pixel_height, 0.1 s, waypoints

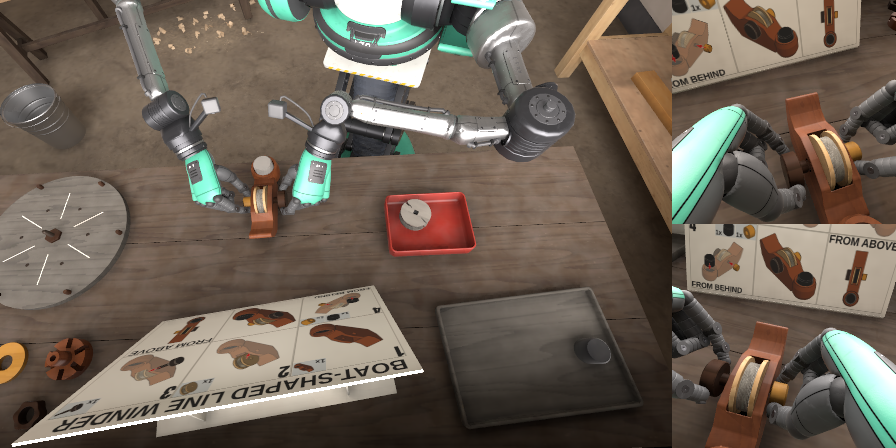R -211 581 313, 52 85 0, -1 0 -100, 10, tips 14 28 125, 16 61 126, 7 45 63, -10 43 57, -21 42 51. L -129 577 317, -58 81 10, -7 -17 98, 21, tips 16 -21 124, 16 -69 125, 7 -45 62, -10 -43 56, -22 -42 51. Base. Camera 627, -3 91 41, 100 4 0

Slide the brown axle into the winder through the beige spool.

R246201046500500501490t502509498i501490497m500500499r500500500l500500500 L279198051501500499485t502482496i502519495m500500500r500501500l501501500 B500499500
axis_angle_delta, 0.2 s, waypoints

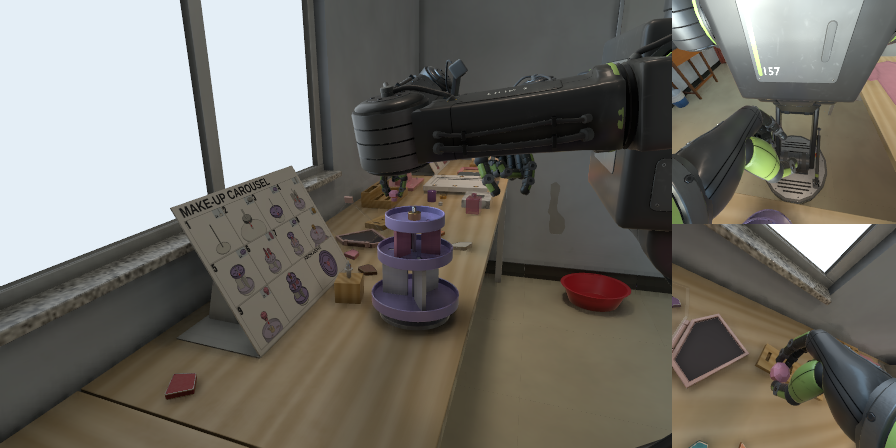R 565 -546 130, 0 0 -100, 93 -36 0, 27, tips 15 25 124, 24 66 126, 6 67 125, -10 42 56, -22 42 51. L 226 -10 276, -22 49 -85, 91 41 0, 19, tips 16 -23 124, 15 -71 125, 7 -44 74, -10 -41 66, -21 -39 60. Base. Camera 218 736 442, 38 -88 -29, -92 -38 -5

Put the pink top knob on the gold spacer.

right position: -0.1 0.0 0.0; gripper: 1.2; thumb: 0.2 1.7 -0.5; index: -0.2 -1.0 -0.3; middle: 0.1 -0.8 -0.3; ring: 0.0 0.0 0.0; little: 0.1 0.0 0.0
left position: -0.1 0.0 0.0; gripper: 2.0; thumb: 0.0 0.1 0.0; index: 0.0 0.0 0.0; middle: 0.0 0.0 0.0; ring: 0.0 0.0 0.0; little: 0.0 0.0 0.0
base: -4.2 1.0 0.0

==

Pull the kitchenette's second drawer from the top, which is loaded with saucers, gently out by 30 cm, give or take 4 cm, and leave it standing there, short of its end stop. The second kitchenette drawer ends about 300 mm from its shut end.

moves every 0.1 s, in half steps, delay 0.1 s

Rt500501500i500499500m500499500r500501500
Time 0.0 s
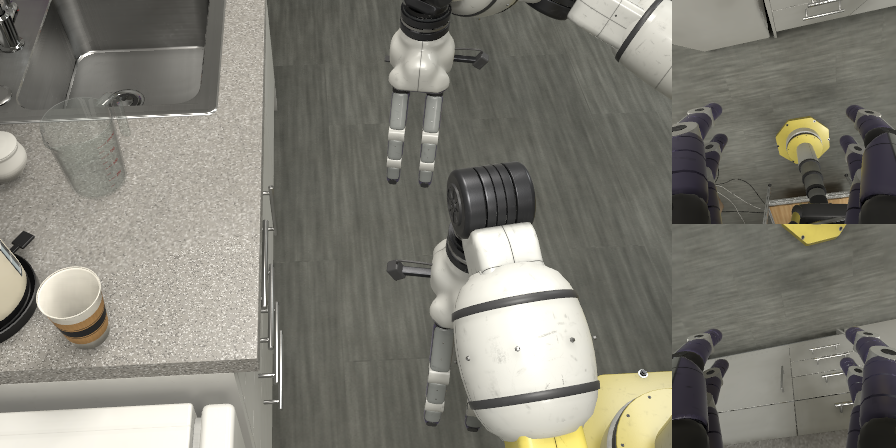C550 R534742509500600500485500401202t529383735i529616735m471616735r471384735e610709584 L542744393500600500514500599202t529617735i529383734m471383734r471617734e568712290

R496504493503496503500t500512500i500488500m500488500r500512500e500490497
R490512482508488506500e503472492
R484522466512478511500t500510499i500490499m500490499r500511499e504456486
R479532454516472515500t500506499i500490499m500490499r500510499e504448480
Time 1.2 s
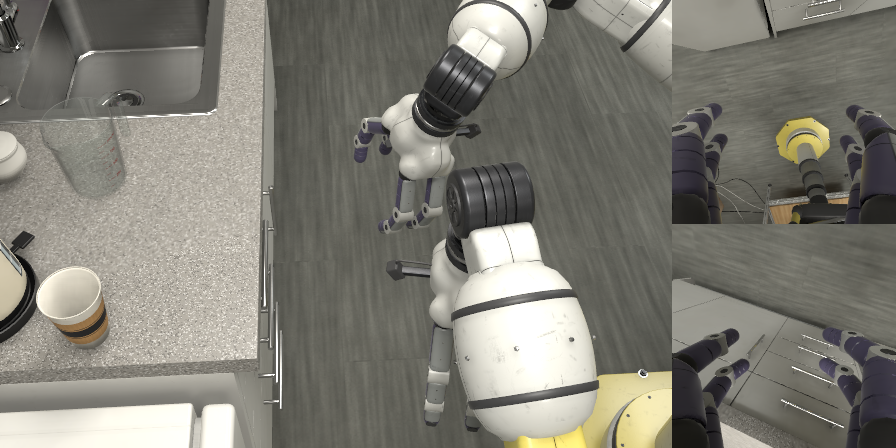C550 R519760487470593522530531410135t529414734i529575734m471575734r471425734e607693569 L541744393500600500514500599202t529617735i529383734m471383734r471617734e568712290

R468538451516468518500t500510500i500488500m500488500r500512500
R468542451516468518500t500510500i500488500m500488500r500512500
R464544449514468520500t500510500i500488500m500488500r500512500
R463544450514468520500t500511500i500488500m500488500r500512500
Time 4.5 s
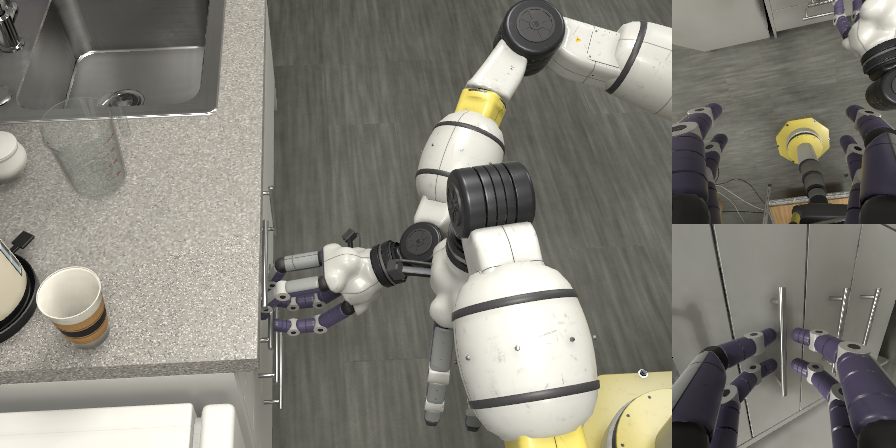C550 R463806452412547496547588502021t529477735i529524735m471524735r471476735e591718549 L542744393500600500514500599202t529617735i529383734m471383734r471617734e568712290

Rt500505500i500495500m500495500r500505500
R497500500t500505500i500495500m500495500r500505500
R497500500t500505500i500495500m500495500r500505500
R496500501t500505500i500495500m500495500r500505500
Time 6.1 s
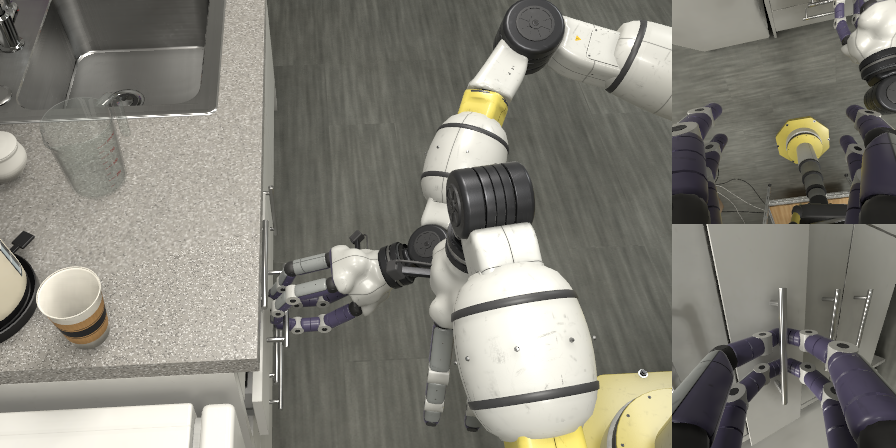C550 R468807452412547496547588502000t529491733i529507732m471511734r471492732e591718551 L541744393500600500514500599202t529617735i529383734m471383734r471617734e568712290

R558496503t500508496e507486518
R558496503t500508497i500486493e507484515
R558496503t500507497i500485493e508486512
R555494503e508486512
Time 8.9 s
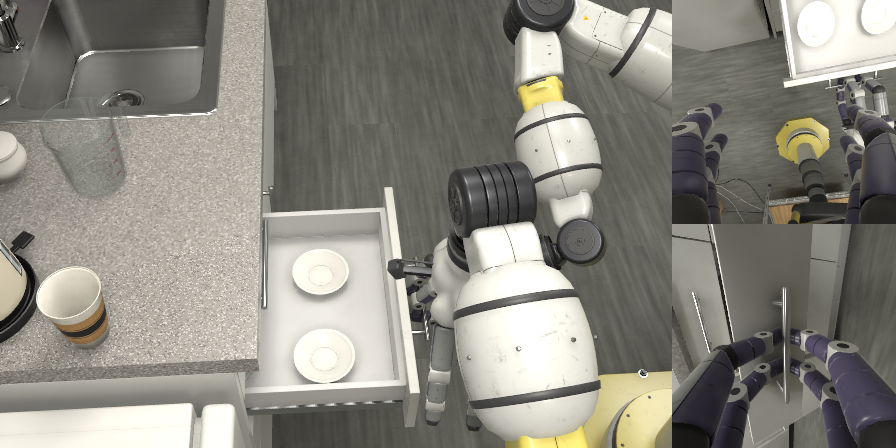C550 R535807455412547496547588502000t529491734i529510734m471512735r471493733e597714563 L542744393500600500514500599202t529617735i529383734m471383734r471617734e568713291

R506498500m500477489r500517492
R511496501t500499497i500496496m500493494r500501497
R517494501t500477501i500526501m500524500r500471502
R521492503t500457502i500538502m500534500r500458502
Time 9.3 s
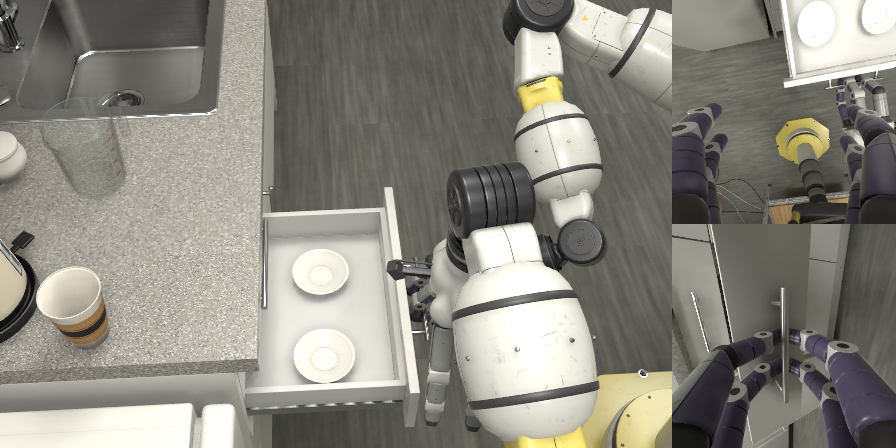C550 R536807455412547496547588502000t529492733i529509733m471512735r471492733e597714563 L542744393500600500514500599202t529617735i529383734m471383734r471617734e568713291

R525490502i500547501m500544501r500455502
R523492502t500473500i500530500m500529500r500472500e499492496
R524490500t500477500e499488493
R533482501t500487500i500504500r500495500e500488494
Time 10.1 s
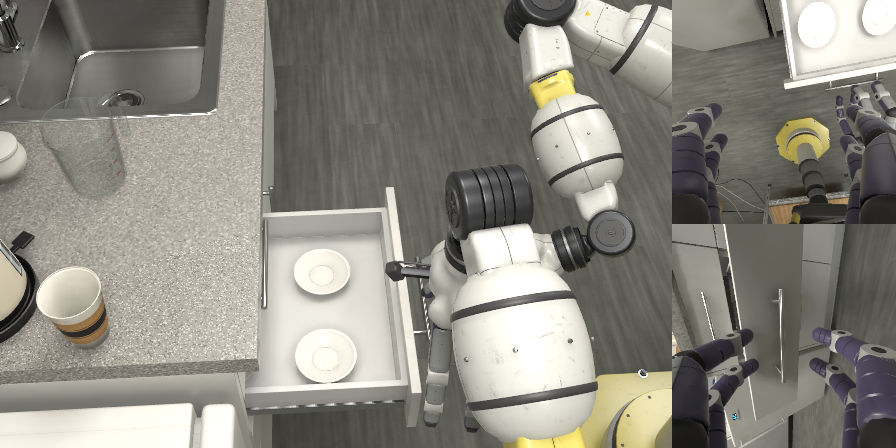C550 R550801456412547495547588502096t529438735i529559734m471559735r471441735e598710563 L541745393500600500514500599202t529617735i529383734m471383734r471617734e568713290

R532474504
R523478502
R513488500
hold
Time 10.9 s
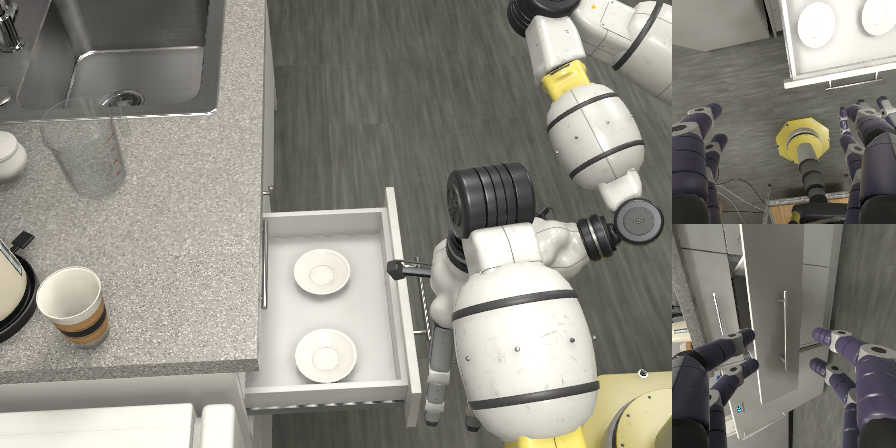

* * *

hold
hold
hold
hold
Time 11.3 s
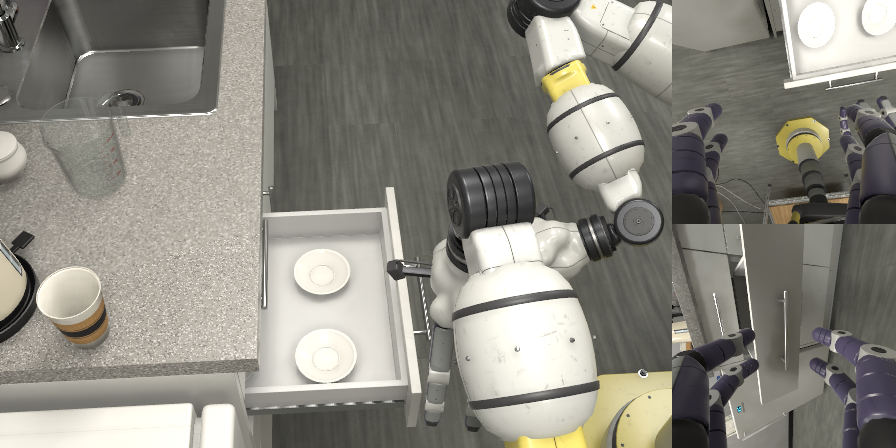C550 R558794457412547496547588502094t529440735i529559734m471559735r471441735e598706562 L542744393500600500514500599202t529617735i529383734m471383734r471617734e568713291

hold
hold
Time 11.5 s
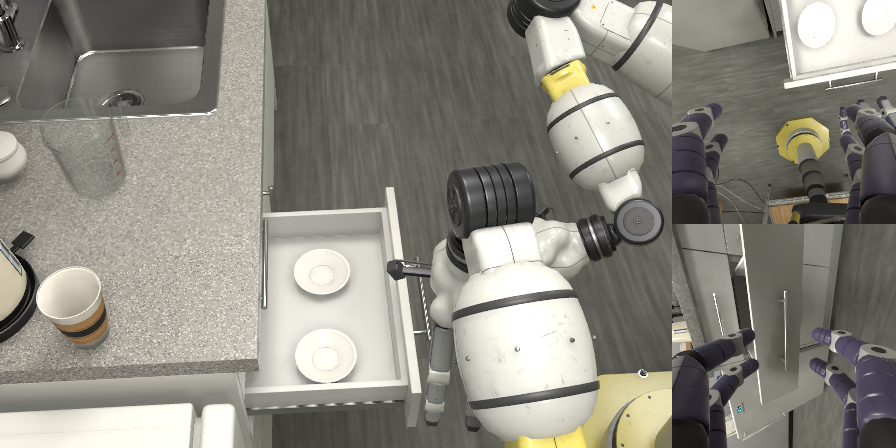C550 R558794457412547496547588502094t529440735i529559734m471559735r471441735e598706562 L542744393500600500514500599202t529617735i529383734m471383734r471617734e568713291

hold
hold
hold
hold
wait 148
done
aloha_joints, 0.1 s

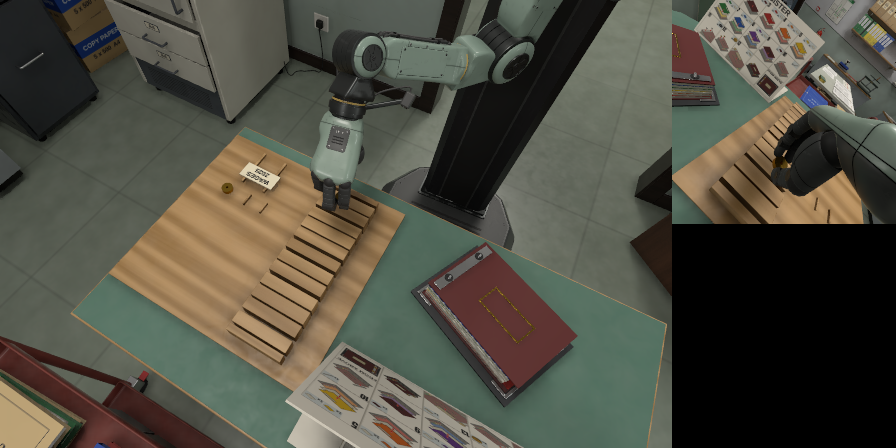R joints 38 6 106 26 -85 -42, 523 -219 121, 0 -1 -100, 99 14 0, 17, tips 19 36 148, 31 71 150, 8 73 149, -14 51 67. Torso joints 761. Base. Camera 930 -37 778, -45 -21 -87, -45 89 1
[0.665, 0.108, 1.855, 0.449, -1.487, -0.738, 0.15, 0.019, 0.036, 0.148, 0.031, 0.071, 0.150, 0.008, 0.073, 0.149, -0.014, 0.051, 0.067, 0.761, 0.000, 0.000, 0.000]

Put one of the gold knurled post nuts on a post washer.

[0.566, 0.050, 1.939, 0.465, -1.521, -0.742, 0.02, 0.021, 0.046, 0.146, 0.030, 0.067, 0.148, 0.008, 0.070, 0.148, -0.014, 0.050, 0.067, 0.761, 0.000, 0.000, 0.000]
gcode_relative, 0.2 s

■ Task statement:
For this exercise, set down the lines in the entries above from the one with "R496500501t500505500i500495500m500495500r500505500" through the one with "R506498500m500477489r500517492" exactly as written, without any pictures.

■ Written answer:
R496500501t500505500i500495500m500495500r500505500
Time 6.1 s
C550 R468807452412547496547588502000t529491733i529507732m471511734r471492732e591718551 L541744393500600500514500599202t529617735i529383734m471383734r471617734e568712290

R558496503t500508496e507486518
R558496503t500508497i500486493e507484515
R558496503t500507497i500485493e508486512
R555494503e508486512
Time 8.9 s
C550 R535807455412547496547588502000t529491734i529510734m471512735r471493733e597714563 L542744393500600500514500599202t529617735i529383734m471383734r471617734e568713291

R506498500m500477489r500517492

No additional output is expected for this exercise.